Youth sports clubs and leagues are defined by the following characteristics:
• The organization may be for-profit or have nonprofit status under Section 501c3 or
other applicable provision as defined by Internal Revenue Services (IRS) and is in good
standing with the Minnesota Secretary of State.
• The organization conducts sports programs that are primarily competitive in nature.
The curriculum and programming is focused on the maximum development and
exposure of players to the next level of play.
• The association conducts youth sports programming through paid coaches, board
members and/or administrative staff.
• The association does not discriminate on the basis of race, ethnicity, background, sexual
orientation, religion, disability, or ability. Team assignments may be determined by
ability. There must be a policy for determining teams based on ability.
In addition to the characteristics of a Youth Sport Club or League defined herein, recognized
Youth Sport Clubs and Leagues must submit the following to the City, annually:
• The organization’s bylaws, policies and procedures which govern operations.
• A list of the Board of Directors for the organization.

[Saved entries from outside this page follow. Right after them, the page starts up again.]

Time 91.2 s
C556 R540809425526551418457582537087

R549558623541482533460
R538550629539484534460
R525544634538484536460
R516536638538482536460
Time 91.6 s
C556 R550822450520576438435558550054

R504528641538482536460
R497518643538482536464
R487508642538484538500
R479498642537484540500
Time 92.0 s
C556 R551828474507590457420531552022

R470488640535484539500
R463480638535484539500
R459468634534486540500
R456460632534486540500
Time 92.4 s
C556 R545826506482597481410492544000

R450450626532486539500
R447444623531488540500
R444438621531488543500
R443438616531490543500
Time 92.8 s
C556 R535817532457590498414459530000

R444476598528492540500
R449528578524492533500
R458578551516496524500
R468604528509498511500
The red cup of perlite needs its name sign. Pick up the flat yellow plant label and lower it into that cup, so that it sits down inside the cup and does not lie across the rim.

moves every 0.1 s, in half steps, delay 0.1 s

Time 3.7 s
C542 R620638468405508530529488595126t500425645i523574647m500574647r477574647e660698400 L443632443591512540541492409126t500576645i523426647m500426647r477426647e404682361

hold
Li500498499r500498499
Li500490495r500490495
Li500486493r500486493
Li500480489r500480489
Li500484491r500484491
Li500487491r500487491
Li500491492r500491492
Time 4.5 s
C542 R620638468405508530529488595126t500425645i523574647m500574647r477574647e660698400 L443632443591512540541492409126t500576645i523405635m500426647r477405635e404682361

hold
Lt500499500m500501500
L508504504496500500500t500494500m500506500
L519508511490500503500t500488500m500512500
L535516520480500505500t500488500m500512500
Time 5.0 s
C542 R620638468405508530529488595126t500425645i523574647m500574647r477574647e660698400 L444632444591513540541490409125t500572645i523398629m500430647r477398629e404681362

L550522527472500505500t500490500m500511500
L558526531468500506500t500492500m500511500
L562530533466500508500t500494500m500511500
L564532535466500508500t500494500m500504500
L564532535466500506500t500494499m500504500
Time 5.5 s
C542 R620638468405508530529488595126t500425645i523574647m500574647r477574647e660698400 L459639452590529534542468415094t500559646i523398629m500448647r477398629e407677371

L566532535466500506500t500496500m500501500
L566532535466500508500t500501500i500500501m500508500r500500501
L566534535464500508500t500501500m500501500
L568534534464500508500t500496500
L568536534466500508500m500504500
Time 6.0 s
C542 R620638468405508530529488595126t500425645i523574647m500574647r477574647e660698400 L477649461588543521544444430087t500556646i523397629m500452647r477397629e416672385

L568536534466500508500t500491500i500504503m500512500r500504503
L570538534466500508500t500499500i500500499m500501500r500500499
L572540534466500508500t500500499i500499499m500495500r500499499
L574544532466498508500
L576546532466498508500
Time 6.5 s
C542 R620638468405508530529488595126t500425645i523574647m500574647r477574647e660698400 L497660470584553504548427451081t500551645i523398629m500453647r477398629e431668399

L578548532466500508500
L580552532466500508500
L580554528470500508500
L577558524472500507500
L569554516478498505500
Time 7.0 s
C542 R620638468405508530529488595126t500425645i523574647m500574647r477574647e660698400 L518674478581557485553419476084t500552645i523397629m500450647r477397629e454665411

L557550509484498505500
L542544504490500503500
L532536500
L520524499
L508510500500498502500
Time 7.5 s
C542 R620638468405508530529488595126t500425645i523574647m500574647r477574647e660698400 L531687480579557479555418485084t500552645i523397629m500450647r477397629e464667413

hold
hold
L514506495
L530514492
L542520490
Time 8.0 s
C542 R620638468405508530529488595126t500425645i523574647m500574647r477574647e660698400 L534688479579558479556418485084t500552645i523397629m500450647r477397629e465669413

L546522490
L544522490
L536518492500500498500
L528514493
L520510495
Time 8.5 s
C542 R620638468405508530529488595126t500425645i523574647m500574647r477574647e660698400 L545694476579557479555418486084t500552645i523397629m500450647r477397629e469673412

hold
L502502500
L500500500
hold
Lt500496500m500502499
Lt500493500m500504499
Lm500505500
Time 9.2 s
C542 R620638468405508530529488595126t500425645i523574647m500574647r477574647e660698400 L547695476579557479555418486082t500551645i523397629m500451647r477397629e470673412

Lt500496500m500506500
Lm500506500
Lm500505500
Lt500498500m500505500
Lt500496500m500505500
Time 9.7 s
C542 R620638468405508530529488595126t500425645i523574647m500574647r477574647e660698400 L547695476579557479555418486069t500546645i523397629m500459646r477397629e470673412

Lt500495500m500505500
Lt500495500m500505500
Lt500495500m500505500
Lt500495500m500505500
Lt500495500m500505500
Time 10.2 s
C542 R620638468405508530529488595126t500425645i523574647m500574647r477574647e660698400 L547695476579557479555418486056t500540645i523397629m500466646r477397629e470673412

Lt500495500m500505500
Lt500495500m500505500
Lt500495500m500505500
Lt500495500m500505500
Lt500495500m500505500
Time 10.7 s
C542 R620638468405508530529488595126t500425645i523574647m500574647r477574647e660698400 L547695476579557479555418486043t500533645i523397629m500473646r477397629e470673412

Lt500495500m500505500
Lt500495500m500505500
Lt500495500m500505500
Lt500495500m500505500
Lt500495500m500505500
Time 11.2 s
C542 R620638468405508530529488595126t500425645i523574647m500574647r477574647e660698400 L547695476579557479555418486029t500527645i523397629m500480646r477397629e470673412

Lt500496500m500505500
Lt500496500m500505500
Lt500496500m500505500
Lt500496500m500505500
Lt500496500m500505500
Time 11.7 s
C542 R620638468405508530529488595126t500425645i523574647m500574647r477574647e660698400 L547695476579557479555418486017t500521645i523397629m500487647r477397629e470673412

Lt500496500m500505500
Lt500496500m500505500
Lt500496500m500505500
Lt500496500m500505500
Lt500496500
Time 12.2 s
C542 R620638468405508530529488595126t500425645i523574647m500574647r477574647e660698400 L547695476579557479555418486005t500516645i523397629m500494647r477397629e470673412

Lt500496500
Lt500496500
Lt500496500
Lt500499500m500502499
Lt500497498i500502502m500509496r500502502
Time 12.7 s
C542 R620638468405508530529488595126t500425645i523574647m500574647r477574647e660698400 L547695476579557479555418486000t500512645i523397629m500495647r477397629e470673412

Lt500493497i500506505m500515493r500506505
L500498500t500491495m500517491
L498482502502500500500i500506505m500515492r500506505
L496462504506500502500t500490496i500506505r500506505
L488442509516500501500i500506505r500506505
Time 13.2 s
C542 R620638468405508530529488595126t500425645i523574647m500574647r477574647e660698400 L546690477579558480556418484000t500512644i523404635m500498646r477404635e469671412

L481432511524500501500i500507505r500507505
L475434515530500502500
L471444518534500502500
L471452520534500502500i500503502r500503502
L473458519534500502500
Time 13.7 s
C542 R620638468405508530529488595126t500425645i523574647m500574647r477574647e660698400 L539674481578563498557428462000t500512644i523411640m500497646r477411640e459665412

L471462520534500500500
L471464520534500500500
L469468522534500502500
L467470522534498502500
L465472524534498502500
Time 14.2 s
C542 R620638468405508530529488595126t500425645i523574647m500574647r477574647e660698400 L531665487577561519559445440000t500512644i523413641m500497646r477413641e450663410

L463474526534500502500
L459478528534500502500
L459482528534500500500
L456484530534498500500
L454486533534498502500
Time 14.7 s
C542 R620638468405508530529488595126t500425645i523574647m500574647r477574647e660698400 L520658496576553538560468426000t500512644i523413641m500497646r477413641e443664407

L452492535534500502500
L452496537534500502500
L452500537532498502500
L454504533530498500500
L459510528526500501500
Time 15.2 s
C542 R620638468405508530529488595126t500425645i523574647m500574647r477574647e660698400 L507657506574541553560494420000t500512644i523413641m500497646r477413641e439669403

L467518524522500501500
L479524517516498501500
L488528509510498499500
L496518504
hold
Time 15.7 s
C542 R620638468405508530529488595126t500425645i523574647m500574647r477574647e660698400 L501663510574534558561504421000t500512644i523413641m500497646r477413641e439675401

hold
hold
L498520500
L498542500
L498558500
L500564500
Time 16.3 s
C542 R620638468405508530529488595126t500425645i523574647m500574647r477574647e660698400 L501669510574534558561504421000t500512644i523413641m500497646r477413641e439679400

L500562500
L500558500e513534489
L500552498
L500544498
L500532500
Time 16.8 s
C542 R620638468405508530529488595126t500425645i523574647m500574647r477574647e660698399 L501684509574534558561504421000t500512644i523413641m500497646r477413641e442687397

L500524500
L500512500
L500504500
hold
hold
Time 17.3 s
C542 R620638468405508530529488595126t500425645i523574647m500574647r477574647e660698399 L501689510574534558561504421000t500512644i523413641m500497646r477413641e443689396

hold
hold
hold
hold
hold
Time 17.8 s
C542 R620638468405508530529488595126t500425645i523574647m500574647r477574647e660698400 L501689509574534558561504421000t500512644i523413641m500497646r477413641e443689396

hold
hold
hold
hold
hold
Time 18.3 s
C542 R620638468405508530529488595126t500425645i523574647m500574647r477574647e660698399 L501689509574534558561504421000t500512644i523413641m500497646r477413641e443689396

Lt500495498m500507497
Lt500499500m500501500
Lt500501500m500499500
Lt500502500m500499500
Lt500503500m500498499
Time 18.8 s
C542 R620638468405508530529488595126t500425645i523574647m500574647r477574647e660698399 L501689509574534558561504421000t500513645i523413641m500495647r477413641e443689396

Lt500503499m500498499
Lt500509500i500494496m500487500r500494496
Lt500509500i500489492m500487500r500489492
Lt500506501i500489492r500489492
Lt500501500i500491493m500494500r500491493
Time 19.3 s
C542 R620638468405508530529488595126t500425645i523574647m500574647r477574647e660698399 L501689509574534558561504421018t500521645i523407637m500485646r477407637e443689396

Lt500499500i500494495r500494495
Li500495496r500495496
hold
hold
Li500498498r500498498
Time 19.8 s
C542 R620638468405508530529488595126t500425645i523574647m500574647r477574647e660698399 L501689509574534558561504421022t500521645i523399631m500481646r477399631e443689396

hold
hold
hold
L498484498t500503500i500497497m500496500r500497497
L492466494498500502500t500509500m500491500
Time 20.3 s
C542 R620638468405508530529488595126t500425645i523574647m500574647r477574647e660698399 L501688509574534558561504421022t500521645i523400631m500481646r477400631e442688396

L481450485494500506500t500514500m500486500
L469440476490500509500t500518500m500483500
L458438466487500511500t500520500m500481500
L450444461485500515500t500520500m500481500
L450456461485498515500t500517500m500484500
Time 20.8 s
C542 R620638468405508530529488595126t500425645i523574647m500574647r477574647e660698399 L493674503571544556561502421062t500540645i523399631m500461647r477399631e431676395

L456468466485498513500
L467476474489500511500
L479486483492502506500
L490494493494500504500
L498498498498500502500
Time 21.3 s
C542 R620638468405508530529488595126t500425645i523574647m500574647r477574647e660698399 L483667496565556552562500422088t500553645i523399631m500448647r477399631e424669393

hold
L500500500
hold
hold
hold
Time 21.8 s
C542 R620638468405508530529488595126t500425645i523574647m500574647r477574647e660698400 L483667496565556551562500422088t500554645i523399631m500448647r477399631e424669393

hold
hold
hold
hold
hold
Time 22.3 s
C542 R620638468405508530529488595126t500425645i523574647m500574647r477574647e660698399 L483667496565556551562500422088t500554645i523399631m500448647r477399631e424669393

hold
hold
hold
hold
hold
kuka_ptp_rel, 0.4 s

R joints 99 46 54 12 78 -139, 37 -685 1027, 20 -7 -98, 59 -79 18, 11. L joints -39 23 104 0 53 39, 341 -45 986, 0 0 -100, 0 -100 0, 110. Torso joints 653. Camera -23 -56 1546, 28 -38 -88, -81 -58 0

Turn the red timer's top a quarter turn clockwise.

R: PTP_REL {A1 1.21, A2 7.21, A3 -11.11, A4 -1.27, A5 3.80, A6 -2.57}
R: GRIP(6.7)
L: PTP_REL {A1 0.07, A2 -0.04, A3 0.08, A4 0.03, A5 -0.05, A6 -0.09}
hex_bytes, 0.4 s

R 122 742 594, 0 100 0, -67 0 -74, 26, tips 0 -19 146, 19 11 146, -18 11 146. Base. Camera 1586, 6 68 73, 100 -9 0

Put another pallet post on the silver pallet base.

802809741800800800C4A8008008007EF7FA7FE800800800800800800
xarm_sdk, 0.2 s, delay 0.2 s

• The organization’s annual budget and annual financial statements summarizing the
previous year’s financial activity.
• Proof of coach’s certification training, including areas covered such as injury
prevention, game rules, child abuse prevention, concussion training, and emergency
procedures.
In an event of competing requests from recognized organizations in the category, the City will
determine allocation based on the following factors:
• The percentage of verifiable Mendota Heights residents served in the permit
request. The request which has the majority of Mendota Heights residents
confirmed will receive a higher priority.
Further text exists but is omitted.